All DeltaStreamer property files reference Apicurio Registry for the location of the Avro schemas. The schemas are used by both the Kafka Avro-format messages and the CDC-created Avro-format files in Amazon S3. Due to DeltaStreamer’s coupling with Confluent Schema Registry, as opposed to other registries, we must use Apicurio Registry’s Confluent Schema Registry API (Version 6) compatibility API endpoints (e.g., /apis/ccompat/v6/subjects/moma.public.artists-value/versions/latest) when using the org.apache.hudi.utilities.schema.SchemaRegistryProvider datasource option with DeltaStreamer. According to Apicurio, to provide compatibility with Confluent SerDes (Serializer/Deserializer) and other clients, Apicurio Registry implements the API defined by the Confluent Schema Registry.

Apicurio Registry exposes multiple APIs

Running DeltaStreamer

The properties files are loaded by Spark jobs that call the DeltaStreamer library, using spark-submit. Below, we see an example Spark job that calls the DeltaStreamer class.
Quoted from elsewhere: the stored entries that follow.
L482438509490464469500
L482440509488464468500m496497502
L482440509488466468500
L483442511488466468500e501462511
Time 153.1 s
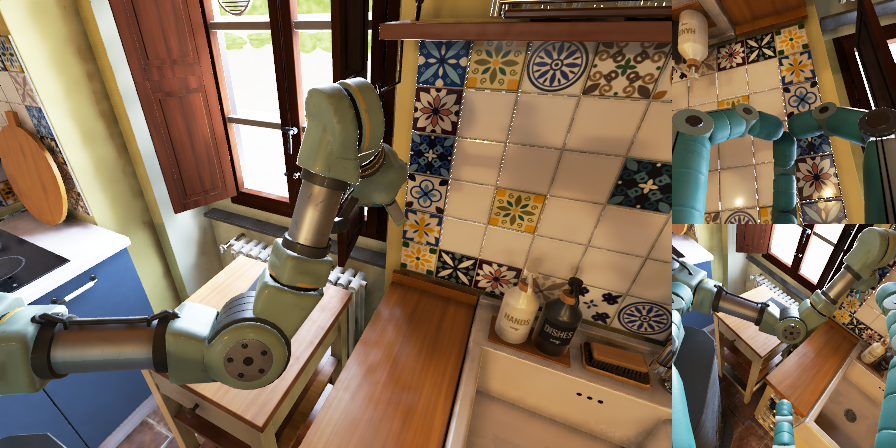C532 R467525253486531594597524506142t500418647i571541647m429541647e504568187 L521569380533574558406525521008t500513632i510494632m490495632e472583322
DeltaStreamer reads the raw Avro-format CDC data from S3 and writes the data using the Hudi MoR table type into the /moma_mor/artists/ S3 object prefix. In this Spark particular job, we are using the continuous option. DeltaStreamer runs in continuous mode using this option, running source-fetch, transform, and write in a loop. We are also using the UPSERT write operation (op). Operation options include UPSERT, INSERT, and BULK_INSERT. This set of options is ideal for inserting ongoing changes to CDC data into Hudi tables. You can run jobs in the foreground or background on EMR’s Master Node or as EMR Steps from the Amazon EMR console.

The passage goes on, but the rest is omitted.